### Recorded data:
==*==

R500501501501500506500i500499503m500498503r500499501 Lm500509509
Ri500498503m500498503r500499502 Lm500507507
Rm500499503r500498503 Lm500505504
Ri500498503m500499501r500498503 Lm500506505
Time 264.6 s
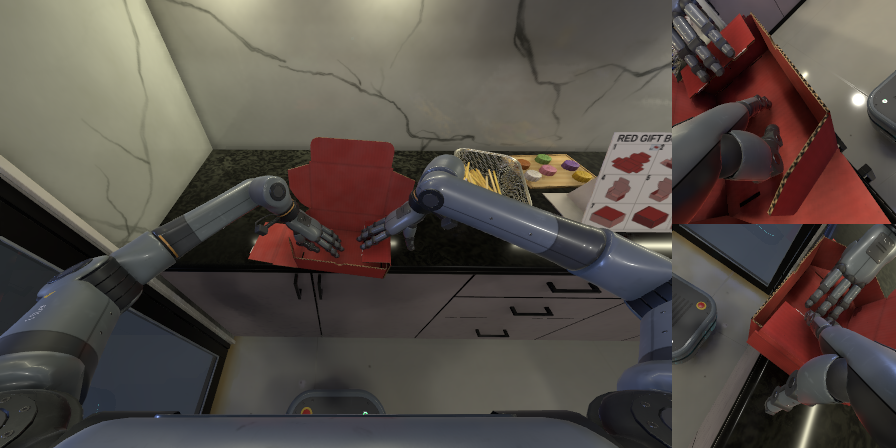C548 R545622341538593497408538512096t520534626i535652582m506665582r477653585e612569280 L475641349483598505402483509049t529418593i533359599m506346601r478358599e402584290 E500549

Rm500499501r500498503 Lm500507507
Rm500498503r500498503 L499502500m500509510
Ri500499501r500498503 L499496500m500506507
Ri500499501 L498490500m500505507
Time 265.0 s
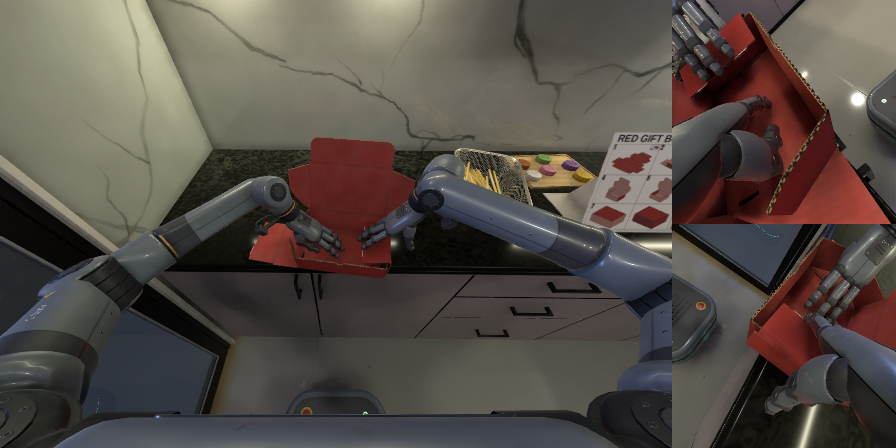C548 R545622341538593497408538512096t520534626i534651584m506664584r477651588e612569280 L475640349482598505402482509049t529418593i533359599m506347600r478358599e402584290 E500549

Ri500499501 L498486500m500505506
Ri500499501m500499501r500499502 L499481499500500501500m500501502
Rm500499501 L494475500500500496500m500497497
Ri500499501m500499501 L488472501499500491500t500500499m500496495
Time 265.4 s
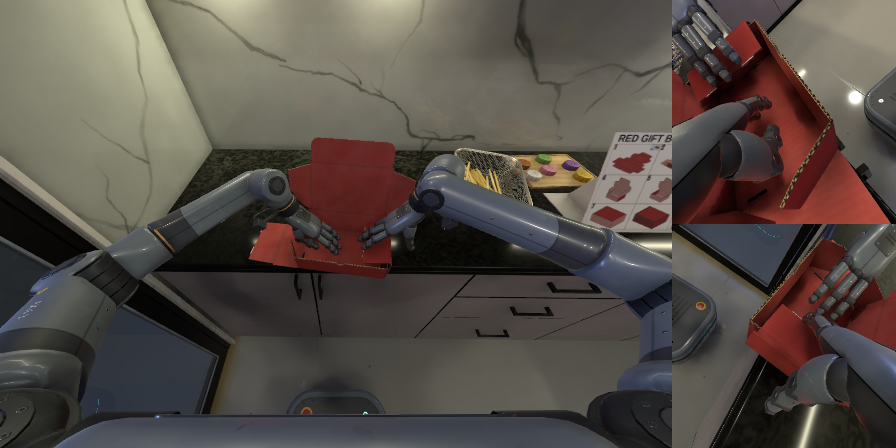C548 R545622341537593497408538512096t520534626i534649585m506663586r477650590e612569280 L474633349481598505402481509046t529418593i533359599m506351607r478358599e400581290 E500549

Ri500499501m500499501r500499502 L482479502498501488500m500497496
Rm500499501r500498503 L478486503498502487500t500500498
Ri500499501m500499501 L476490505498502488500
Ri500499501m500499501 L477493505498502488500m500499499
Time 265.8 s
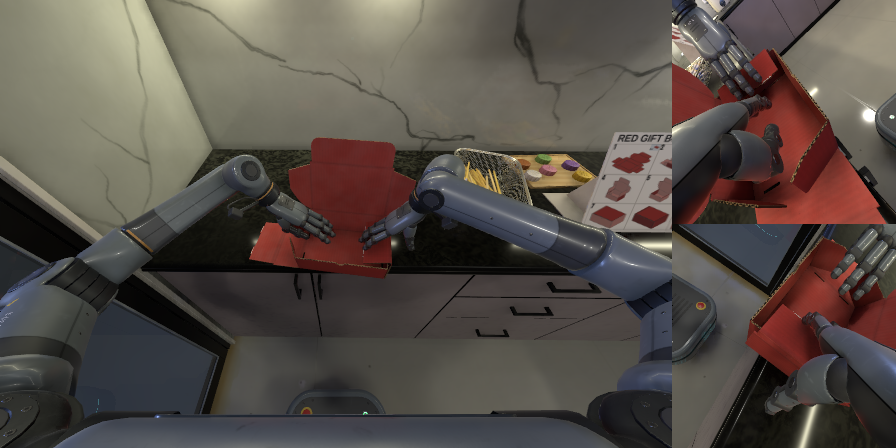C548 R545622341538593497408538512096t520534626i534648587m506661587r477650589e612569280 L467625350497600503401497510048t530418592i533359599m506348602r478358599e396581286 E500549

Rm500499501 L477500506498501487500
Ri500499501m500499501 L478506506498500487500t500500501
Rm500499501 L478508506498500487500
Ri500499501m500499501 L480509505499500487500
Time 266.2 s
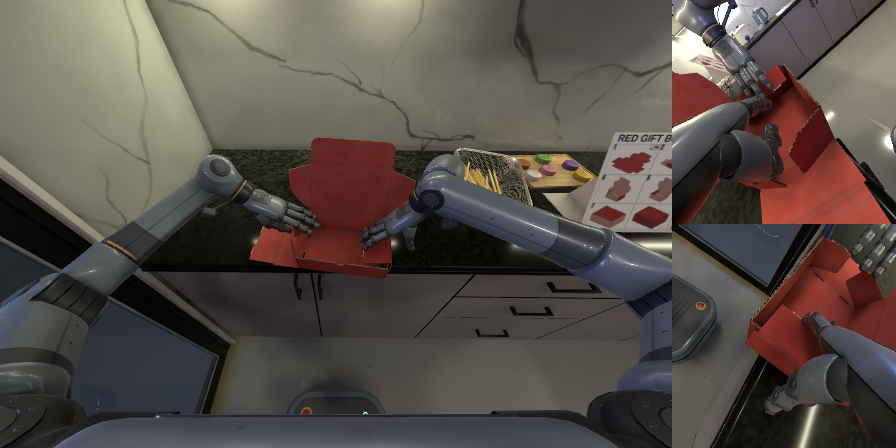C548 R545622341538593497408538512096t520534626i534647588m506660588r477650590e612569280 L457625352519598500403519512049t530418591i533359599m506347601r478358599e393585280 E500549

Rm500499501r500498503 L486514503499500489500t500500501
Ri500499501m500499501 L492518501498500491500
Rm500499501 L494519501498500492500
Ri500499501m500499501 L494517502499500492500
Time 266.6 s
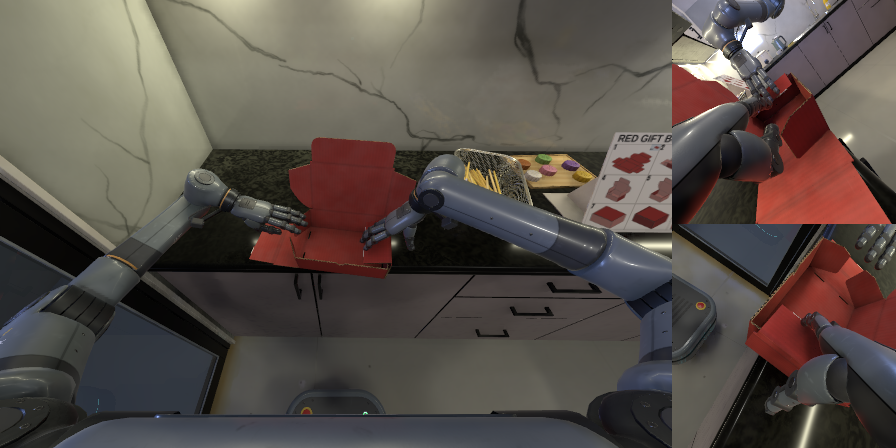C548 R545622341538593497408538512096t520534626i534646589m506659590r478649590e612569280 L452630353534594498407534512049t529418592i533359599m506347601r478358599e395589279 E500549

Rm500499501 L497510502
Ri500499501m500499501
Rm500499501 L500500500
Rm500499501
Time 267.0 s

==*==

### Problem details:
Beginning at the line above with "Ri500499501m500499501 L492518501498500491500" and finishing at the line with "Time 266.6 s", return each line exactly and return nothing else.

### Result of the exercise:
Ri500499501m500499501 L492518501498500491500
Rm500499501 L494519501498500492500
Ri500499501m500499501 L494517502499500492500
Time 266.6 s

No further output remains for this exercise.